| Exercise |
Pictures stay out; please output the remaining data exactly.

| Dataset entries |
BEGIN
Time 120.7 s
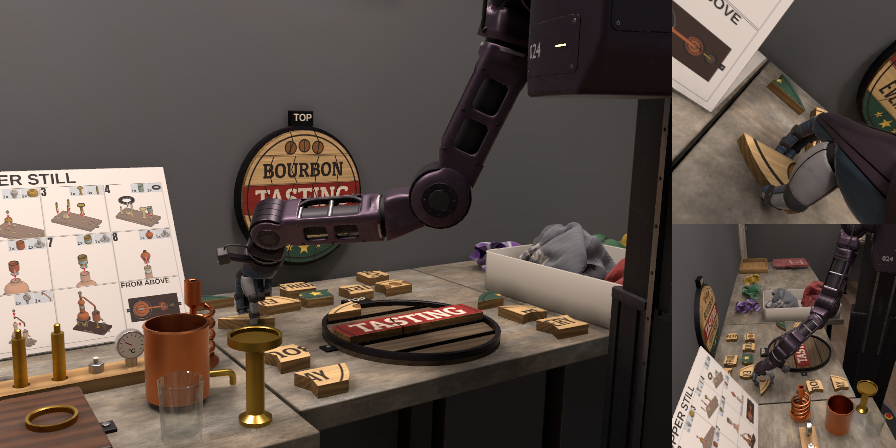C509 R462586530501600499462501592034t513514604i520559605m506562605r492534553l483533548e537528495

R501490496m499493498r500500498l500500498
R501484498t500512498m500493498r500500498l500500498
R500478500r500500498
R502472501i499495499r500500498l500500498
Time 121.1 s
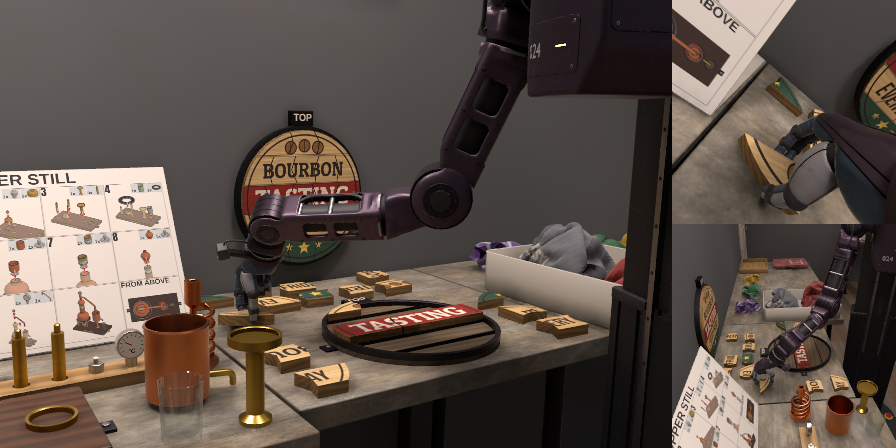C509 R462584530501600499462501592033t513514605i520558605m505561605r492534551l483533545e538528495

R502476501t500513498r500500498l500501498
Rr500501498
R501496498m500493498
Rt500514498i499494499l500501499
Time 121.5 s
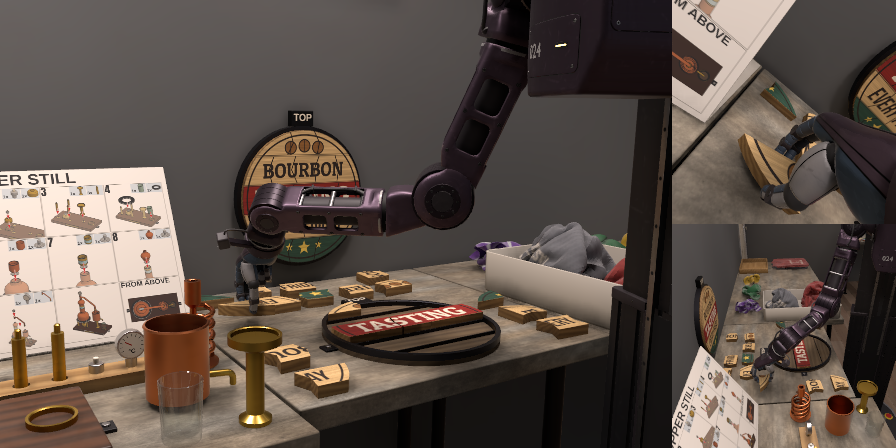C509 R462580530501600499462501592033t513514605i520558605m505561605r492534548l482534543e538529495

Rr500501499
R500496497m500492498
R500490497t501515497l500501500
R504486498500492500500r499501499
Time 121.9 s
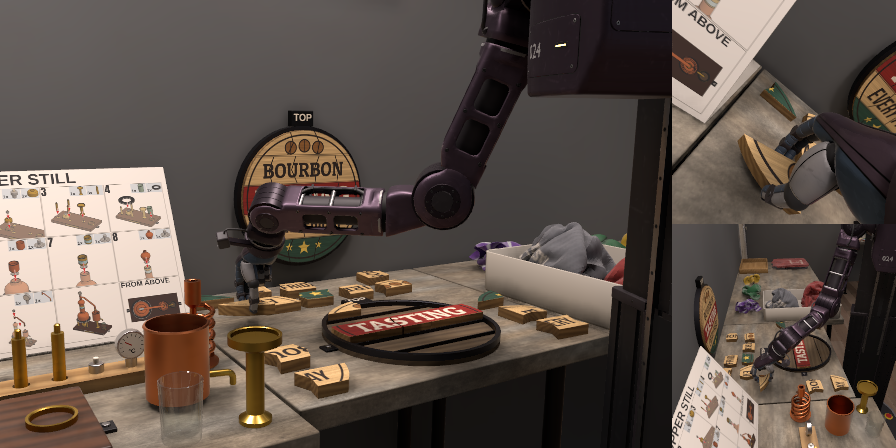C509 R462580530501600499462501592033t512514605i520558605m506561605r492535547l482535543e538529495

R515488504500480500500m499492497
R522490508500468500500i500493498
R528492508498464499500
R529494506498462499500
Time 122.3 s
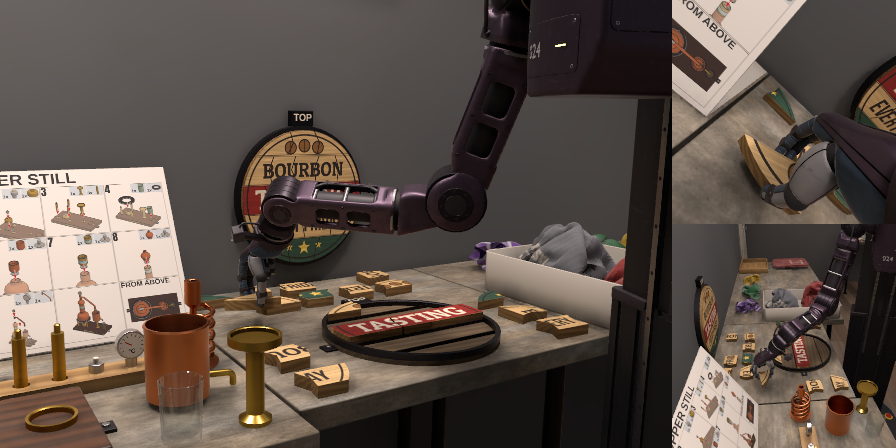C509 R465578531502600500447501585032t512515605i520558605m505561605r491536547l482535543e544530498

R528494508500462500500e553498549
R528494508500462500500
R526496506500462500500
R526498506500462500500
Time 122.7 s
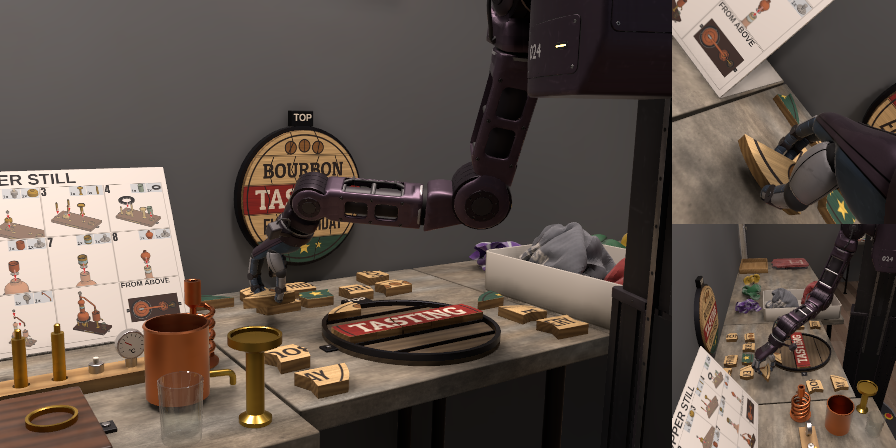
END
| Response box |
Time 120.7 s
C509 R462586530501600499462501592034t513514604i520559605m506562605r492534553l483533548e537528495

R501490496m499493498r500500498l500500498
R501484498t500512498m500493498r500500498l500500498
R500478500r500500498
R502472501i499495499r500500498l500500498
Time 121.1 s
C509 R462584530501600499462501592033t513514605i520558605m505561605r492534551l483533545e538528495

R502476501t500513498r500500498l500501498
Rr500501498
R501496498m500493498
Rt500514498i499494499l500501499
Time 121.5 s
C509 R462580530501600499462501592033t513514605i520558605m505561605r492534548l482534543e538529495

Rr500501499
R500496497m500492498
R500490497t501515497l500501500
R504486498500492500500r499501499
Time 121.9 s
C509 R462580530501600499462501592033t512514605i520558605m506561605r492535547l482535543e538529495

R515488504500480500500m499492497
R522490508500468500500i500493498
R528492508498464499500
R529494506498462499500
Time 122.3 s
C509 R465578531502600500447501585032t512515605i520558605m505561605r491536547l482535543e544530498

R528494508500462500500e553498549
R528494508500462500500
R526496506500462500500
R526498506500462500500
Time 122.7 s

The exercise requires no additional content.